Compute shop visibility and intent metrics in SQL
Company: Meta
Role: Data Scientist
Category: Data Manipulation (SQL/Python)
Difficulty: Medium
Interview Round: Technical Screen
Schema (PostgreSQL). Tables:
users(user_id)
shops(shop_id, shop_name, merchant_type)
posts(post_id, shop_id, is_shoppable BOOLEAN, created_at TIMESTAMP)
impressions(user_id, post_id, impression_time TIMESTAMP)
clicks(user_id, post_id, click_time TIMESTAMP, click_type TEXT) -- e.g., 'merchant','like','comment'
Sample data (subset, UTC):
users
+---------+
| user_id |
+---------+
| 1 |
| 2 |
| 3 |
| 4 |
+---------+
shops
+---------+-----------+---------------+
| shop_id | shop_name | merchant_type |
+---------+-----------+---------------+
| 100 | Alpha | brand |
| 101 | Beta | marketplace |
+---------+-----------+---------------+
posts
+---------+---------+--------------+---------------------+
| post_id | shop_id | is_shoppable | created_at |
+---------+---------+--------------+---------------------+
| 10 | 100 | 1 | 2025-08-30 12:00:00 |
| 11 | 100 | 0 | 2025-08-31 09:00:00 |
| 12 | 101 | 1 | 2025-09-01 07:30:00 |
+---------+---------+--------------+---------------------+
impressions
+---------+---------+---------------------+
| user_id | post_id | impression_time |
+---------+---------+---------------------+
| 1 | 10 | 2025-09-01 10:00:00 |
| 1 | 10 | 2025-09-01 10:05:00 |
| 2 | 12 | 2025-09-01 12:00:00 |
| 3 | 10 | 2025-09-01 09:00:00 |
| 3 | 11 | 2025-09-01 11:00:00 |
| 4 | 12 | 2025-09-01 08:30:00 |
+---------+---------+---------------------+
clicks
+---------+---------+---------------------+-------------+
| user_id | post_id | click_time | click_type |
+---------+---------+---------------------+-------------+
| 1 | 10 | 2025-09-01 10:06:00 | merchant |
| 2 | 12 | 2025-09-01 12:20:00 | like |
| 3 | 11 | 2025-09-01 11:05:00 | merchant |
| 4 | 12 | 2025-09-01 08:45:00 | merchant |
+---------+---------+---------------------+-------------+
Tasks (write SQL; use window functions and CASE WHEN; be explicit about deduping and time zones; treat "today" as 2025-09-01):
A) For each shop and calendar date, compute ShopVisibilityScore = 100 * (distinct users who saw ≥1 impression of a shoppable post from that shop that date) / (distinct users with any impression that date).
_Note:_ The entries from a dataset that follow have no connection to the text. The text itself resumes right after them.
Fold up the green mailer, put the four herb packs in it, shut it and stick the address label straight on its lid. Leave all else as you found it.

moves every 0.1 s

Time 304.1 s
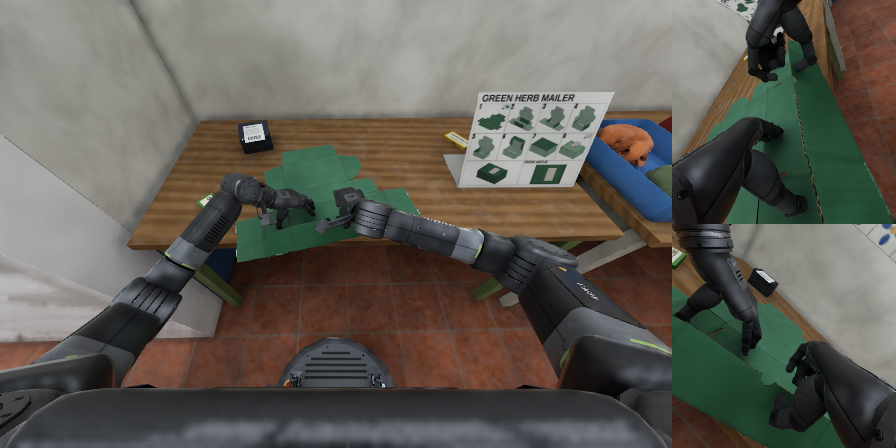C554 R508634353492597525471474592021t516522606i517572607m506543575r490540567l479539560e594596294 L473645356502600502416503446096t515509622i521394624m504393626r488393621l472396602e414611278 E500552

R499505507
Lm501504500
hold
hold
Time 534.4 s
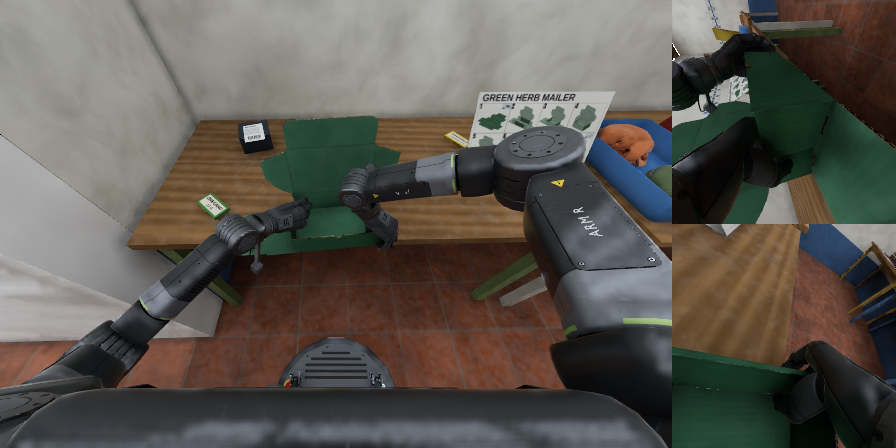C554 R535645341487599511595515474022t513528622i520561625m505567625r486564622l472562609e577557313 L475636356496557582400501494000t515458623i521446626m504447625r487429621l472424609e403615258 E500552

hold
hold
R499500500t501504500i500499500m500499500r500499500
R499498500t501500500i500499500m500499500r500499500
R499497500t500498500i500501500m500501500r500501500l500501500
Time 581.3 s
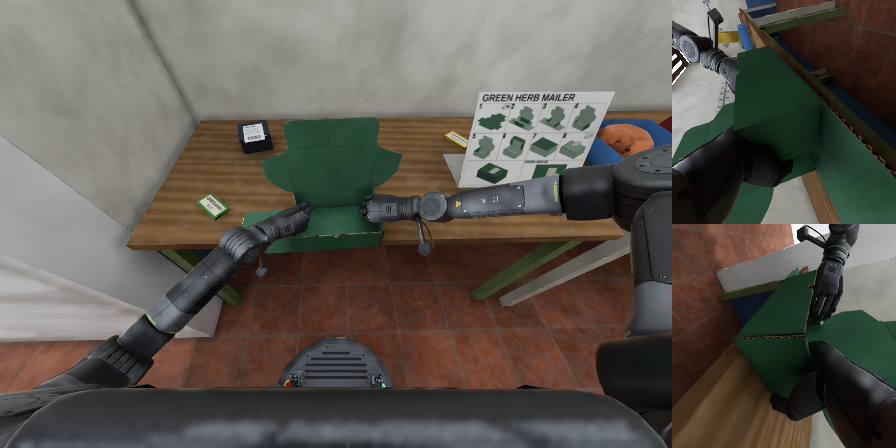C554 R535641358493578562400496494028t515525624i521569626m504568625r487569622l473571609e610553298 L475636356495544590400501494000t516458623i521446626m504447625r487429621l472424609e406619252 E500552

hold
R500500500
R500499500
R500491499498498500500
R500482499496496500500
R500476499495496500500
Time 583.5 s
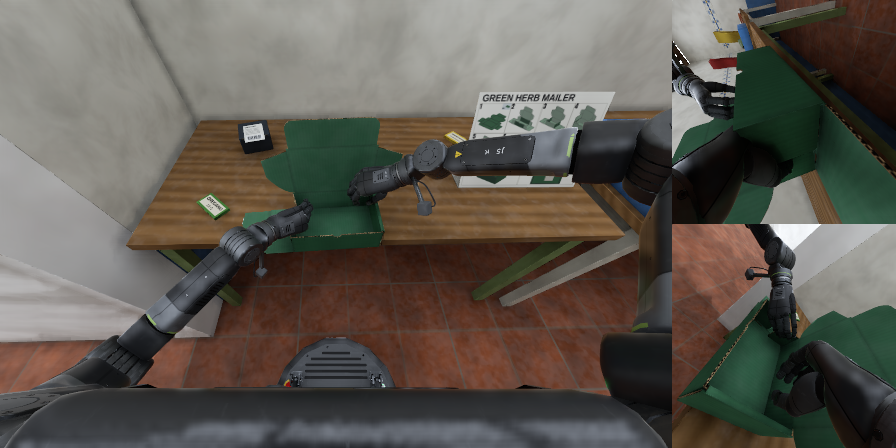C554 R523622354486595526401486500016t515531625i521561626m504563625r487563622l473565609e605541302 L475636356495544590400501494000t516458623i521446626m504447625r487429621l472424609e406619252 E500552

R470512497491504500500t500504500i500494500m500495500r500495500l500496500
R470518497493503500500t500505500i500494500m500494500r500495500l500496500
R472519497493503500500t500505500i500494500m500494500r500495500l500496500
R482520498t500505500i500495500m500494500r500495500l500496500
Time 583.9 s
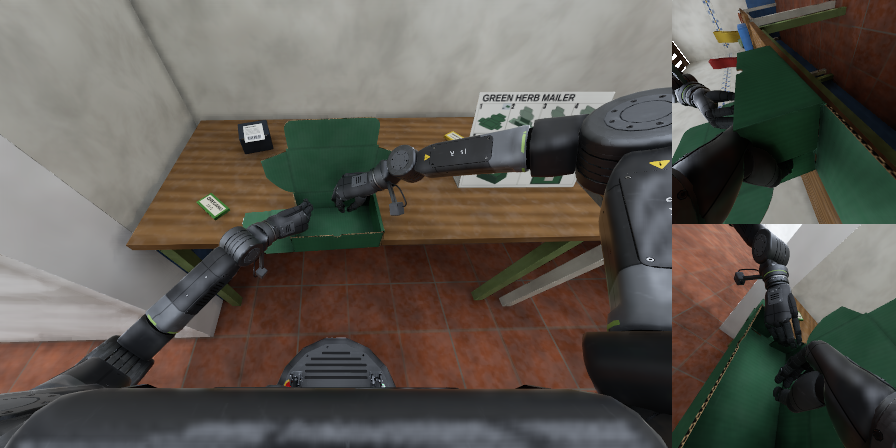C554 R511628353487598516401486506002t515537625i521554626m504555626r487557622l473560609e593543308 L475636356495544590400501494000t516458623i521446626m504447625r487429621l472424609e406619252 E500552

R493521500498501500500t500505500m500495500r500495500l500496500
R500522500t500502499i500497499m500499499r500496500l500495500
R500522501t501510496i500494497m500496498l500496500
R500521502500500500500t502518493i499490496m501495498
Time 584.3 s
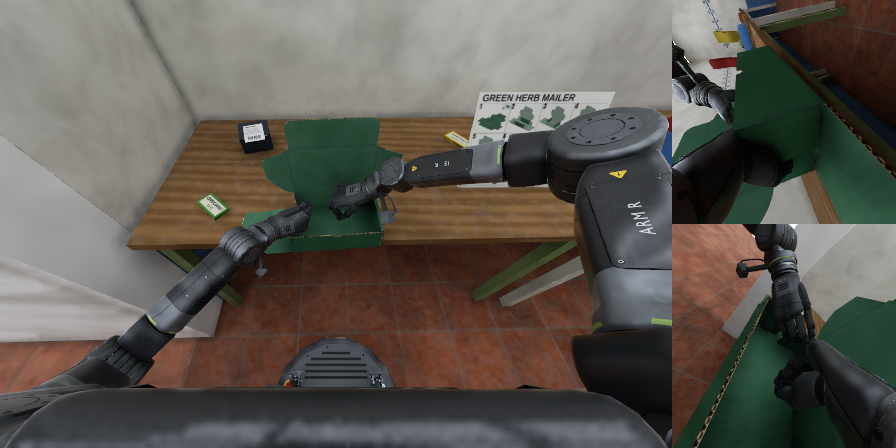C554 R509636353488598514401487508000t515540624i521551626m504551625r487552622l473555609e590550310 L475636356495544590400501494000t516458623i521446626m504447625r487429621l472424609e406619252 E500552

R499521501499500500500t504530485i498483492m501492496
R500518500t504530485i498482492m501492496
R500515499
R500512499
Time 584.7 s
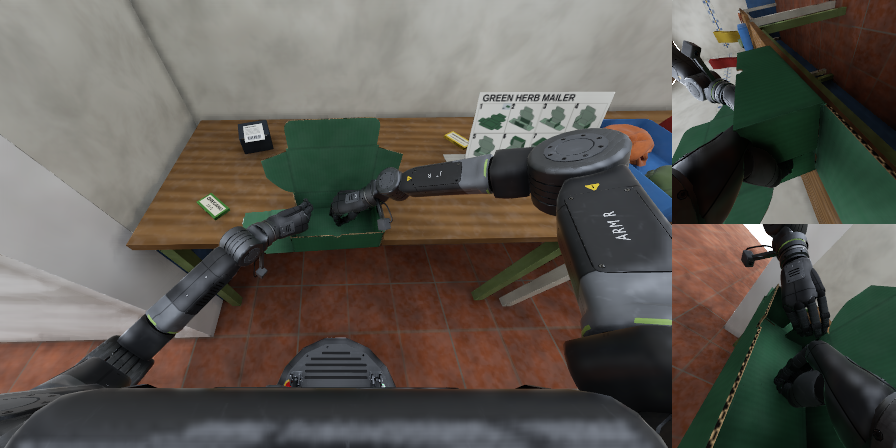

Ensure multiple impressions of the same shop per user per date are deduped. Also report that shop’s CTR that date = merchant clicks on that shop’s shoppable posts / impressions of those posts. Return shop_id, dt, visibility_score, ctr, impressions, unique_viewers.
B) Compute a 7-day rolling visibility_score and CTR per shop ending on 2025-09-01 (inclusive), using windows that avoid leakage across shops, and show the absolute and percentage change vs. the prior 7-day window.
C) Define an implementable PurchaseIntentRate using only the provided tables. Example: among users who had a first shoppable impression for a given shop on a date, the fraction who clicked a 'merchant' link within 60 minutes of that first impression. Write SQL to compute this per shop per date, carefully handling multiple posts, multiple clicks, and users who clicked on non-shoppable posts (should they count or be excluded? justify and implement).
Quick Answer: This question evaluates SQL-based data manipulation and analytical competencies in the Data Manipulation (SQL/Python) domain, focusing on deduplication, time-zone-aware timestamp handling, window functions, aggregation, and construction of visibility, CTR, and intent metrics for shops.